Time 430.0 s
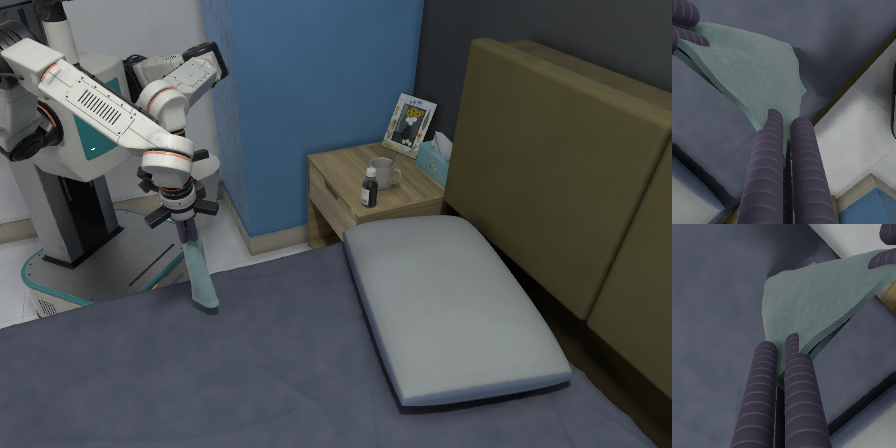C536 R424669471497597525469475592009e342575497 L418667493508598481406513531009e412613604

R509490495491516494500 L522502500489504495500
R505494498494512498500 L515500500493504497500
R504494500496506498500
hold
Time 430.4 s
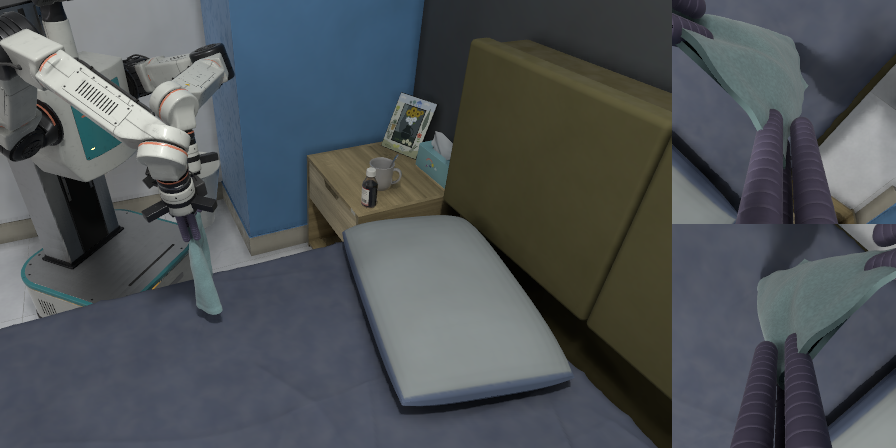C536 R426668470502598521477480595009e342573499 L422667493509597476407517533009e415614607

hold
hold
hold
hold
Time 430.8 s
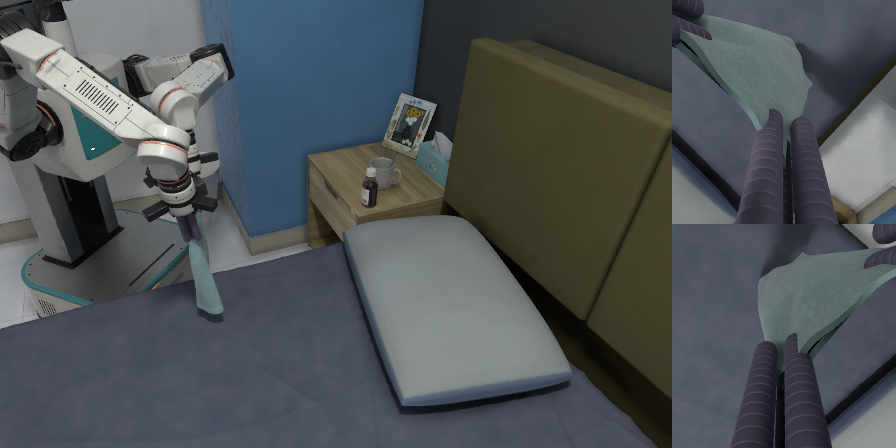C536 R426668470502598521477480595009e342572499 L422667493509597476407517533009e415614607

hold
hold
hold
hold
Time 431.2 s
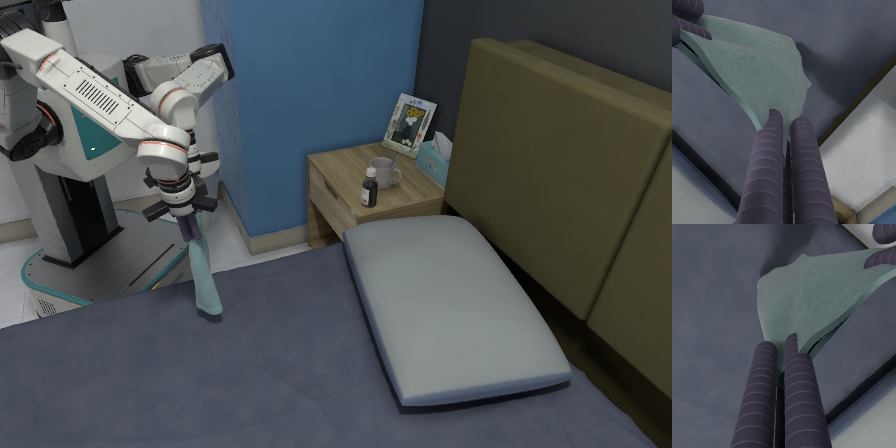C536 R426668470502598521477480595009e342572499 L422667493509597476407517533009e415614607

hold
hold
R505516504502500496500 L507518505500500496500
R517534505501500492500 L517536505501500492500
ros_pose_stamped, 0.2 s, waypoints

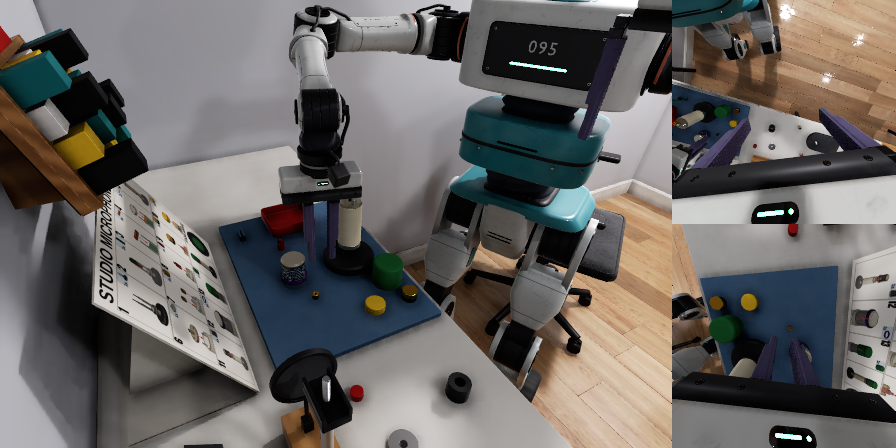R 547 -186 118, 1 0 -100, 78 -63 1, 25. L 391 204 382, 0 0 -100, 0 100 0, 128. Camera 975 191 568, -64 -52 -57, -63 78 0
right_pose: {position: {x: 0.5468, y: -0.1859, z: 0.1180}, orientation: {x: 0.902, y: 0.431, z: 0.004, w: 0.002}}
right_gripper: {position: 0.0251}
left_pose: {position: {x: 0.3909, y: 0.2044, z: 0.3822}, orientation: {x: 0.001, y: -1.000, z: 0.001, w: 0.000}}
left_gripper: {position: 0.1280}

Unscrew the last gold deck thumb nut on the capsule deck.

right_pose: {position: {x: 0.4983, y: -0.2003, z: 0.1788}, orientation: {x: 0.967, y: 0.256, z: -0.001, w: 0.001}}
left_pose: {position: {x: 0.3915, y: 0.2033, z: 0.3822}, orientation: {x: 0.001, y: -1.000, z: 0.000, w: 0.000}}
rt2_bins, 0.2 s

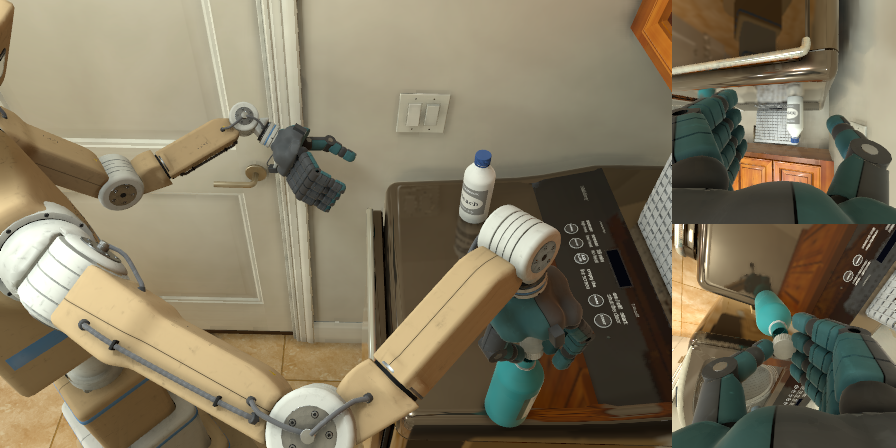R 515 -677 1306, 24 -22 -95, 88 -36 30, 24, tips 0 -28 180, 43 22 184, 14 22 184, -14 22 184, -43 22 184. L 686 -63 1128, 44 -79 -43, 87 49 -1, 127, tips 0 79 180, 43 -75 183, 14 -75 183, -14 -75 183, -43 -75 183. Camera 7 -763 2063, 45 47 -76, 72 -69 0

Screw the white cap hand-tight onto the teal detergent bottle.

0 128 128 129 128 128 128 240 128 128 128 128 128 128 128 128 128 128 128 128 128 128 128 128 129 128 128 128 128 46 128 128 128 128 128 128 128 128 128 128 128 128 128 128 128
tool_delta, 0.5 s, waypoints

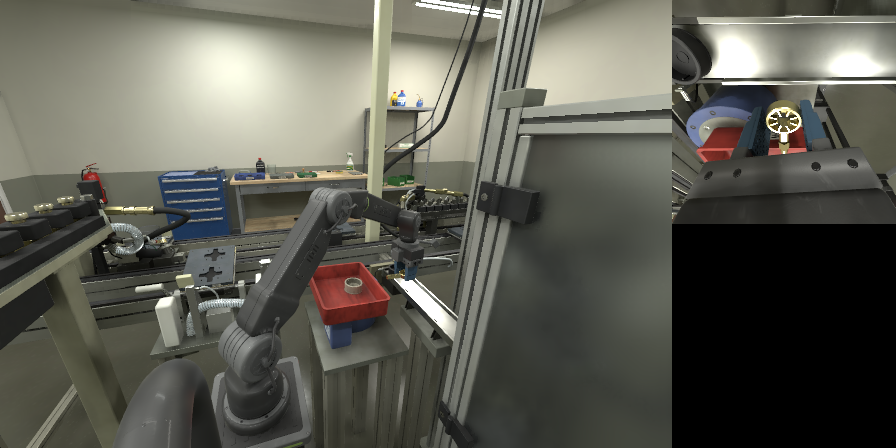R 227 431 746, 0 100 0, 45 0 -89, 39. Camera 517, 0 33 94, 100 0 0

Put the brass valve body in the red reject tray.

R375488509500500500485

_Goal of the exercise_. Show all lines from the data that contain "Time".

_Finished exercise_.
Time 430.0 s
Time 430.4 s
Time 430.8 s
Time 431.2 s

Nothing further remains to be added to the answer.